2. Show that in general $$.a_1{a}_2\dots a_m\overline{{\alpha }_1{\alpha }_2\dots {\alpha }_n}=\frac{a_1{a}_2\dots a_m{\alpha }_1\dots {\alpha }_n–a_1{a}_2\dots a_n}{99\dots 900\dots 0},$$ the denominator containing $n$ $9$’s and $m$ $0$’s.

3. Show that a pure recurring decimal is always equal to a proper fraction whose denominator does not contain $2$ or $5$ as a factor.

4. A decimal with $m$ non-recurring and $n$ recurring decimal figures is equal to a proper fraction whose denominator is divisible by $2^m$ or $5^m$ but by no higher power of either.

5. The converses of Exs. 3, 4 are also true. Let $r=p/q$, and suppose first that $q$ is prime to $10$. If we divide all powers of $10$ by $q$ we can obtain at most $q$ different remainders. It is therefore possible to find two numbers $n_1$ and $n_2$, where $n_1>n_2$, such that ${10}^{n_1}$ and ${10}^{n_2}$ give the same remainder.
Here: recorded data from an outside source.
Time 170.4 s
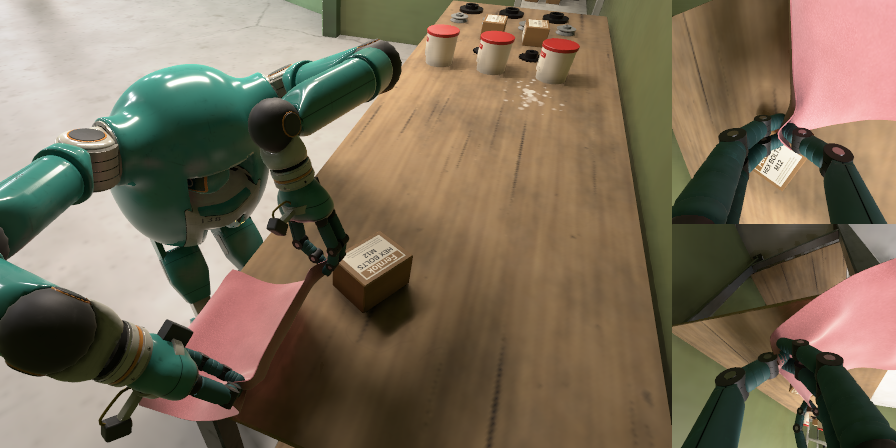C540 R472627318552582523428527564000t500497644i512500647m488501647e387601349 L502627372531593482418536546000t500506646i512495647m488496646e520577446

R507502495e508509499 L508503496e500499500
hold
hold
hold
Hence ${10}^{n_1}–{10}^{n_2}={10}^{n_2}({10}^{n_1-n_2}–1)$ is divisible by $q$, and so ${10}^n–1$, where $n=n_1–n_2$, is divisible by $q$. Hence $r$ may be expressed in the form $P/({10}^n–1)$, or in the form $$\frac{P}{{10}^n}+\frac{P}{{10}^{2n}}+\dots ,$$ i.e. as a pure recurring decimal with $n$ figures. If on the other hand $q=2^{\alpha }{5}^{\beta }Q$, where $Q$ is prime to $10$, and $m$ is the greater of $\alpha$ and $\beta$, then ${10}^{m}r$ has a denominator prime to $10$, and is therefore expressible as the sum of an integer and a pure recurring decimal. But this is not true of ${10}^{\mu }r$, for any value of $\mu$ less than $m$; hence the decimal for $r$ has exactly $m$ non-recurring figures.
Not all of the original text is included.